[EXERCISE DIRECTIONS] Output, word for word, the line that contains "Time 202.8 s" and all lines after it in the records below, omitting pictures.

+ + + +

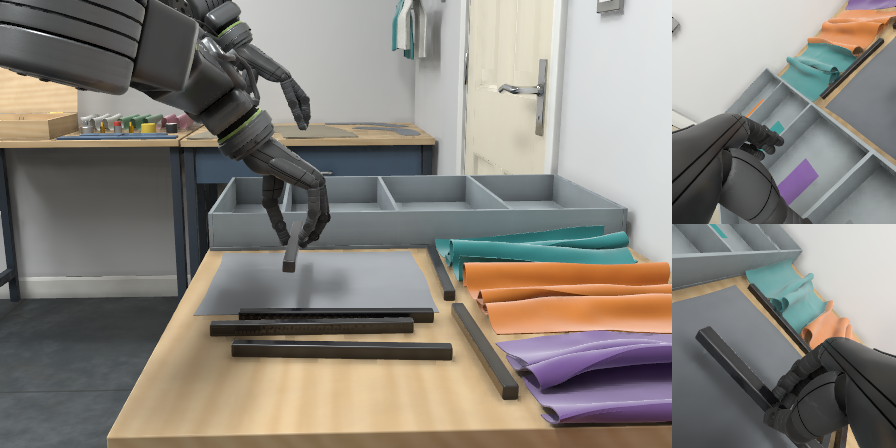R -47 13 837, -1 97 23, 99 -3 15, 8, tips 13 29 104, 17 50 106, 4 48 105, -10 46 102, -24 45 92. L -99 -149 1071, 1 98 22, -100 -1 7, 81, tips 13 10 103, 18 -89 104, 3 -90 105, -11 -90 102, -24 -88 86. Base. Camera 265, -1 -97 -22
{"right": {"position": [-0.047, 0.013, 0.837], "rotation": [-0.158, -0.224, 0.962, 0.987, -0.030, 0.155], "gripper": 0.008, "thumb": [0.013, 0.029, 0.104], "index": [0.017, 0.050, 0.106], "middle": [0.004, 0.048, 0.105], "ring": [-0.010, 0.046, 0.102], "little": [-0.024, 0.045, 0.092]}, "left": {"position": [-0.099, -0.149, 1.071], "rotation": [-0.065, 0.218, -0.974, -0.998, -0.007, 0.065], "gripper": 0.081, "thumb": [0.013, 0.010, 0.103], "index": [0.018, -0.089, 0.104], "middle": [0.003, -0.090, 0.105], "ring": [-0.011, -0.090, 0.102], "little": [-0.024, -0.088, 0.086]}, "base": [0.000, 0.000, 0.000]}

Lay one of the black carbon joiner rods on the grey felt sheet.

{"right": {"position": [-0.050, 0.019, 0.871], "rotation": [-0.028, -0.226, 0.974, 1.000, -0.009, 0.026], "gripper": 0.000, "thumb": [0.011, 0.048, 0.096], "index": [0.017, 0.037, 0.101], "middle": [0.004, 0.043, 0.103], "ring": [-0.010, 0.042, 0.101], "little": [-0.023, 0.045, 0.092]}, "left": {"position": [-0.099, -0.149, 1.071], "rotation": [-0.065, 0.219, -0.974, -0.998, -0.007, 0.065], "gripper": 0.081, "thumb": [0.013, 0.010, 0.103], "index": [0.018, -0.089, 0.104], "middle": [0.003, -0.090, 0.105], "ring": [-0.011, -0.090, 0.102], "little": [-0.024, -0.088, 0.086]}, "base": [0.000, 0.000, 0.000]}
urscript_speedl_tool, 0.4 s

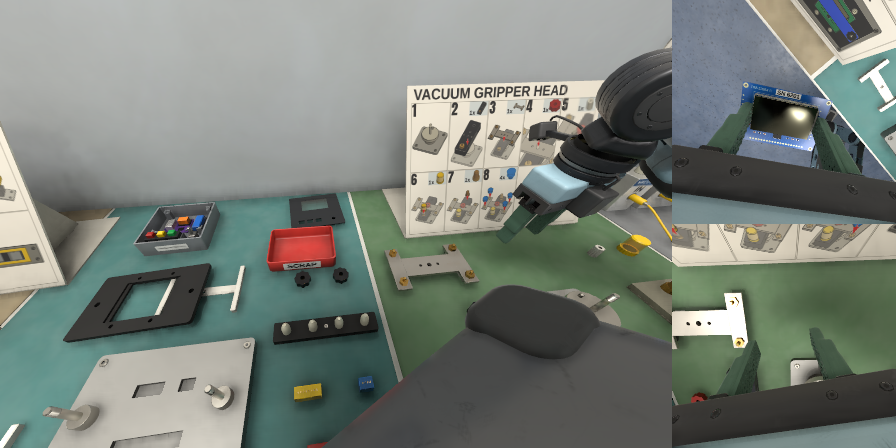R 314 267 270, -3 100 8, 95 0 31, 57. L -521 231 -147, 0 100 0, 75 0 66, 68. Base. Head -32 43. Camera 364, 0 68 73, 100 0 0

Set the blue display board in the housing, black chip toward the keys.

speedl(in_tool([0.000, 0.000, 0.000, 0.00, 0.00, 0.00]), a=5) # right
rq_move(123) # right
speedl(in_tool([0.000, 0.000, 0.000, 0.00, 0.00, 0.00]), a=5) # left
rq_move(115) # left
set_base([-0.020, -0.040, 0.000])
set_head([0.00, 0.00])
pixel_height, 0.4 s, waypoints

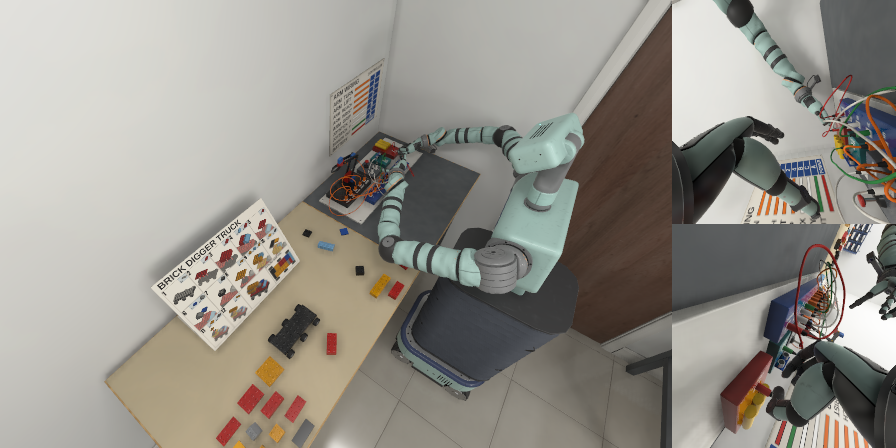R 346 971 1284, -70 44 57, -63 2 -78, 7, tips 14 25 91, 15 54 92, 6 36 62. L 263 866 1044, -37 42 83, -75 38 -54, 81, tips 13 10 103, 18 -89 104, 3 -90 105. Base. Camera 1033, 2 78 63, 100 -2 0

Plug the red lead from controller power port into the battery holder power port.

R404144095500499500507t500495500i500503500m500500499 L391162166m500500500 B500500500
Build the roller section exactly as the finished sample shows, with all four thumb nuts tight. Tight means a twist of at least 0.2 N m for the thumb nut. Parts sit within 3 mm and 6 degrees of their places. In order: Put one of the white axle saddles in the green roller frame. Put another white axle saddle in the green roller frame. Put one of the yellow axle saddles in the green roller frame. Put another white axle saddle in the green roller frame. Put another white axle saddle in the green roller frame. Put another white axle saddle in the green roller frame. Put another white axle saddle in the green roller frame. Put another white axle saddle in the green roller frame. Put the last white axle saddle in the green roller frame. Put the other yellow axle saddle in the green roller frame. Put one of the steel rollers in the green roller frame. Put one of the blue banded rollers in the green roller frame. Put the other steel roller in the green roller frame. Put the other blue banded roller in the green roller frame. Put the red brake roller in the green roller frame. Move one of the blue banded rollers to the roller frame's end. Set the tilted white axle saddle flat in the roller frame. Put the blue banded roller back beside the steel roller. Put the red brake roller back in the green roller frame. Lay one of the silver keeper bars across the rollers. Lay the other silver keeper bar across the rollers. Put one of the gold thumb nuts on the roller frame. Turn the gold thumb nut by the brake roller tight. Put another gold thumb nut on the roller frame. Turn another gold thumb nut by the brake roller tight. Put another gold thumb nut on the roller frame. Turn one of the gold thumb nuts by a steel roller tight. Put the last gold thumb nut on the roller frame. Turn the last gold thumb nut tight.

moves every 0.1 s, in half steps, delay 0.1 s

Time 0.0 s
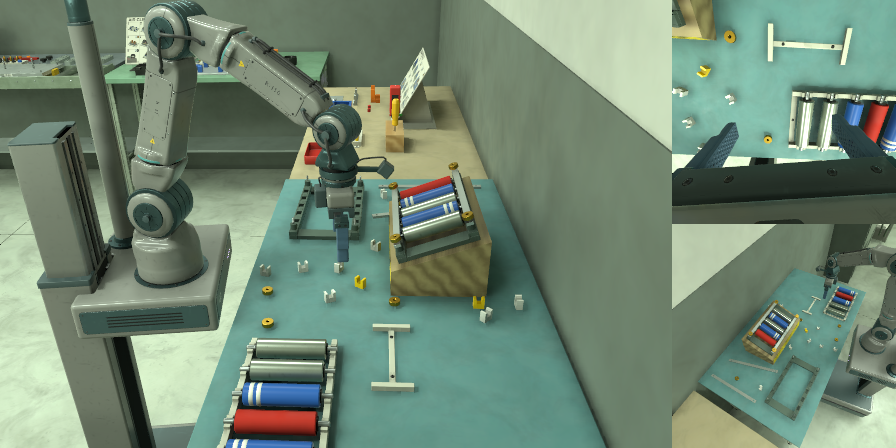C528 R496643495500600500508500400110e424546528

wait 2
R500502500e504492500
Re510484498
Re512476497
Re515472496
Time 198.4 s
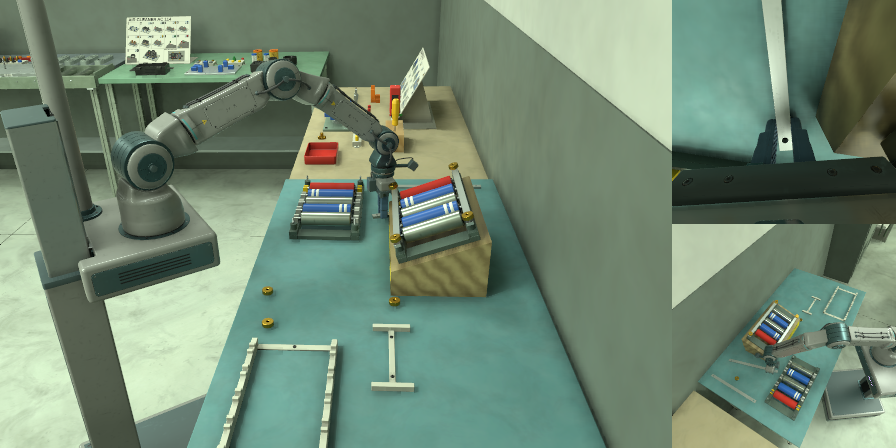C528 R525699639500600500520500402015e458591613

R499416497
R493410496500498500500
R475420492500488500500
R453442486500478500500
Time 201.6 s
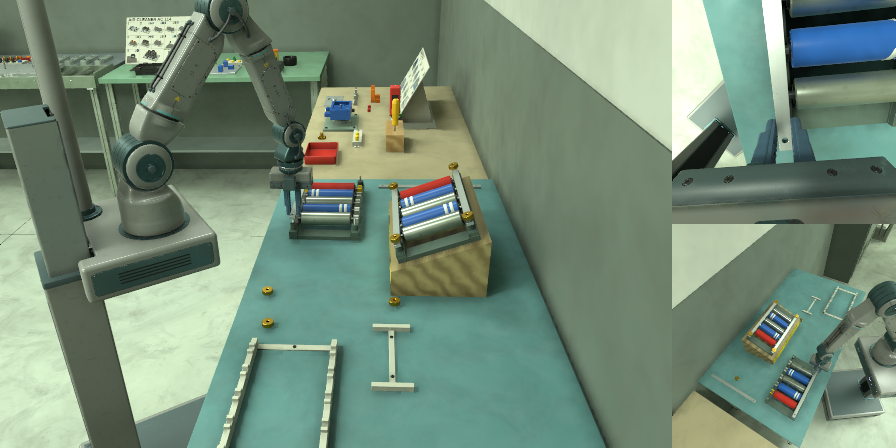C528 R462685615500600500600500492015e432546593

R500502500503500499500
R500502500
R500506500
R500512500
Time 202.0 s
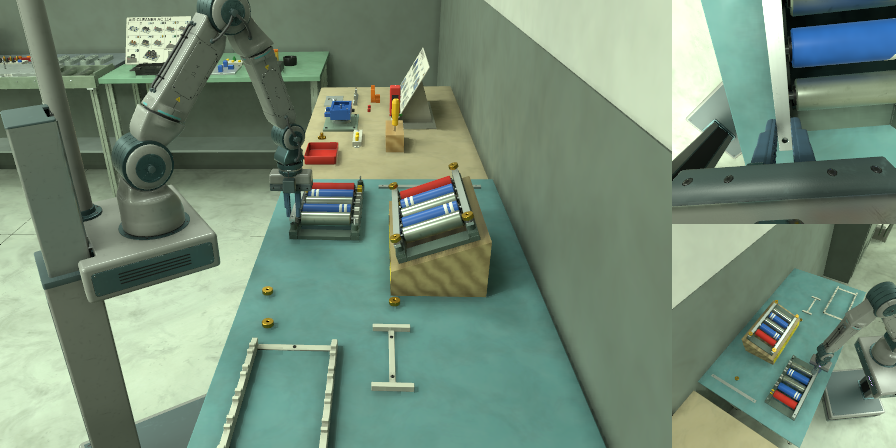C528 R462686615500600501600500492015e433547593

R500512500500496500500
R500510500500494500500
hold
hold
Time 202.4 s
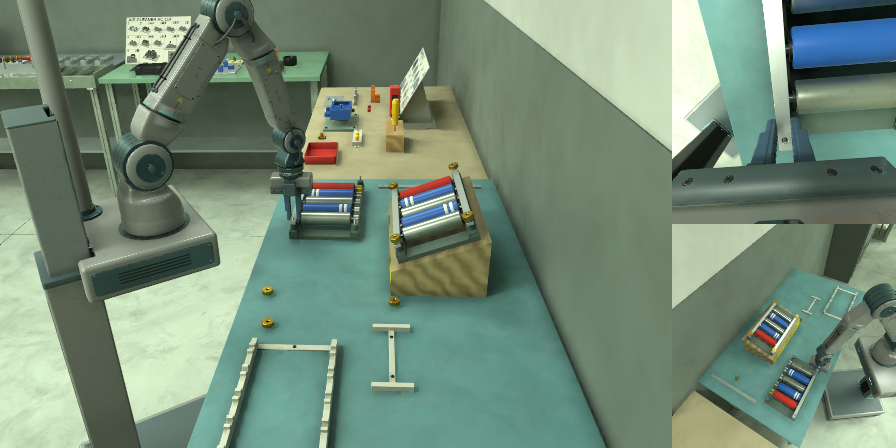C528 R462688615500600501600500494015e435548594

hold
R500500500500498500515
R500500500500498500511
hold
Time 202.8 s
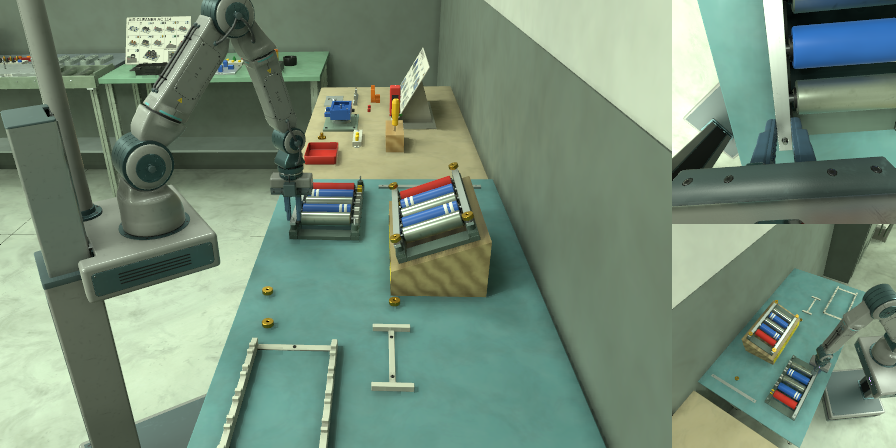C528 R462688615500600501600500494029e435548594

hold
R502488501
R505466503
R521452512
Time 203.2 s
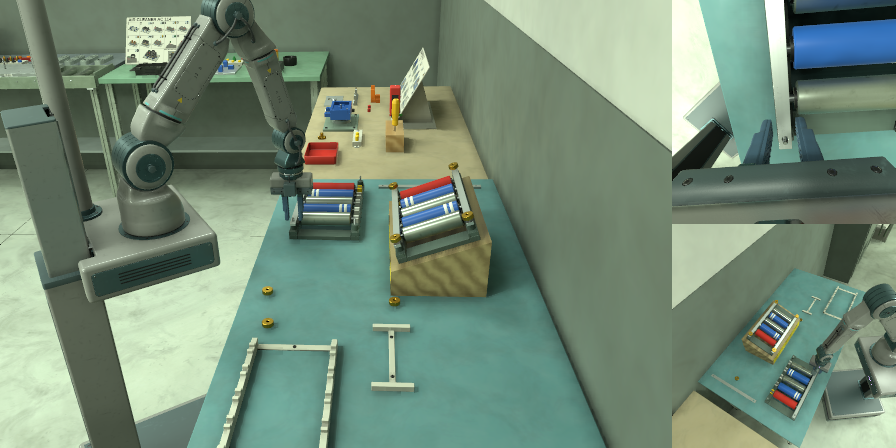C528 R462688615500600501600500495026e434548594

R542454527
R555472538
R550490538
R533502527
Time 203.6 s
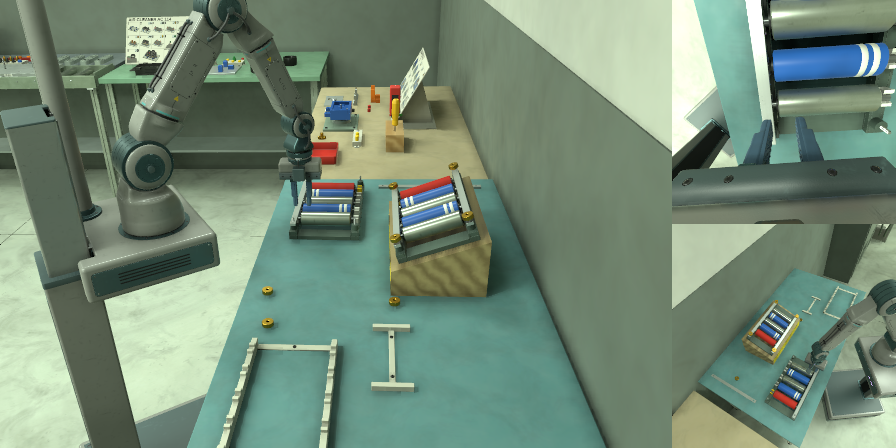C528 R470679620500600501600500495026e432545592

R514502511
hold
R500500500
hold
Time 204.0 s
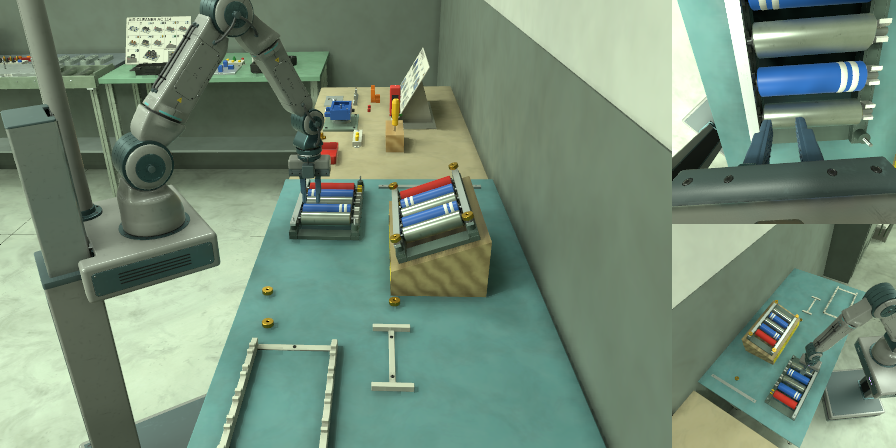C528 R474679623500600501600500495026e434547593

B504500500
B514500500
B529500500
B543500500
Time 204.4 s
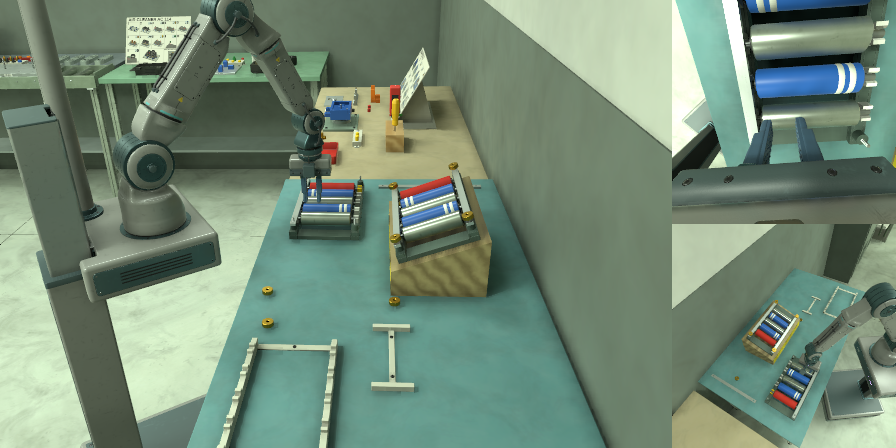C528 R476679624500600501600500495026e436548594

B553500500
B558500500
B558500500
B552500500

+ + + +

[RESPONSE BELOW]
Time 202.8 s
C528 R462688615500600501600500494029e435548594

hold
R502488501
R505466503
R521452512
Time 203.2 s
C528 R462688615500600501600500495026e434548594

R542454527
R555472538
R550490538
R533502527
Time 203.6 s
C528 R470679620500600501600500495026e432545592

R514502511
hold
R500500500
hold
Time 204.0 s
C528 R474679623500600501600500495026e434547593

B504500500
B514500500
B529500500
B543500500
Time 204.4 s
C528 R476679624500600501600500495026e436548594

B553500500
B558500500
B558500500
B552500500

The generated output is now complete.